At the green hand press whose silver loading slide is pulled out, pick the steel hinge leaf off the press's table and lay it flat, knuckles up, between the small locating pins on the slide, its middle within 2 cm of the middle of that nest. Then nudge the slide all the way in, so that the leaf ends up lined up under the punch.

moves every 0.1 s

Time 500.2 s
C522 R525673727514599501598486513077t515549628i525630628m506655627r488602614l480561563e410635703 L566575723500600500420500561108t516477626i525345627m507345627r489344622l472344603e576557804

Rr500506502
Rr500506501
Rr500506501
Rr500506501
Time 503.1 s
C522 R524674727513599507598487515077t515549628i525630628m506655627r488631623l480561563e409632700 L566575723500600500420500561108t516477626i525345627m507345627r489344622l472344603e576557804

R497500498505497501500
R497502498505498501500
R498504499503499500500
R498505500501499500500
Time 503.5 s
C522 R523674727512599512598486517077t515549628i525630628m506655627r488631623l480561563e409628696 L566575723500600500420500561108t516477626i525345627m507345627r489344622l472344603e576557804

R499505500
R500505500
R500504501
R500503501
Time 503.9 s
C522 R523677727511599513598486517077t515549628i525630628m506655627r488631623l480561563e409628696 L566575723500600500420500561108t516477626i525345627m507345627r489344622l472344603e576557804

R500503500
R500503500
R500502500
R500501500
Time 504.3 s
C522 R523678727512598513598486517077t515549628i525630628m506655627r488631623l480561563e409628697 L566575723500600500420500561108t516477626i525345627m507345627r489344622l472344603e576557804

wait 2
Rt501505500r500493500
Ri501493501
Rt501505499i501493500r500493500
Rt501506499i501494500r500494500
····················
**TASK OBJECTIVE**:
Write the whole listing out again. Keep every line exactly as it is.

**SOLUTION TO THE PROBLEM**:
At the green hand press whose silver loading slide is pulled out, pick the steel hinge leaf off the press's table and lay it flat, knuckles up, between the small locating pins on the slide, its middle within 2 cm of the middle of that nest. Then nudge the slide all the way in, so that the leaf ends up lined up under the punch.

moves every 0.1 s

Time 500.2 s
C522 R525673727514599501598486513077t515549628i525630628m506655627r488602614l480561563e410635703 L566575723500600500420500561108t516477626i525345627m507345627r489344622l472344603e576557804

Rr500506502
Rr500506501
Rr500506501
Rr500506501
Time 503.1 s
C522 R524674727513599507598487515077t515549628i525630628m506655627r488631623l480561563e409632700 L566575723500600500420500561108t516477626i525345627m507345627r489344622l472344603e576557804

R497500498505497501500
R497502498505498501500
R498504499503499500500
R498505500501499500500
Time 503.5 s
C522 R523674727512599512598486517077t515549628i525630628m506655627r488631623l480561563e409628696 L566575723500600500420500561108t516477626i525345627m507345627r489344622l472344603e576557804

R499505500
R500505500
R500504501
R500503501
Time 503.9 s
C522 R523677727511599513598486517077t515549628i525630628m506655627r488631623l480561563e409628696 L566575723500600500420500561108t516477626i525345627m507345627r489344622l472344603e576557804

R500503500
R500503500
R500502500
R500501500
Time 504.3 s
C522 R523678727512598513598486517077t515549628i525630628m506655627r488631623l480561563e409628697 L566575723500600500420500561108t516477626i525345627m507345627r489344622l472344603e576557804

wait 2
Rt501505500r500493500
Ri501493501
Rt501505499i501493500r500493500
Rt501506499i501494500r500494500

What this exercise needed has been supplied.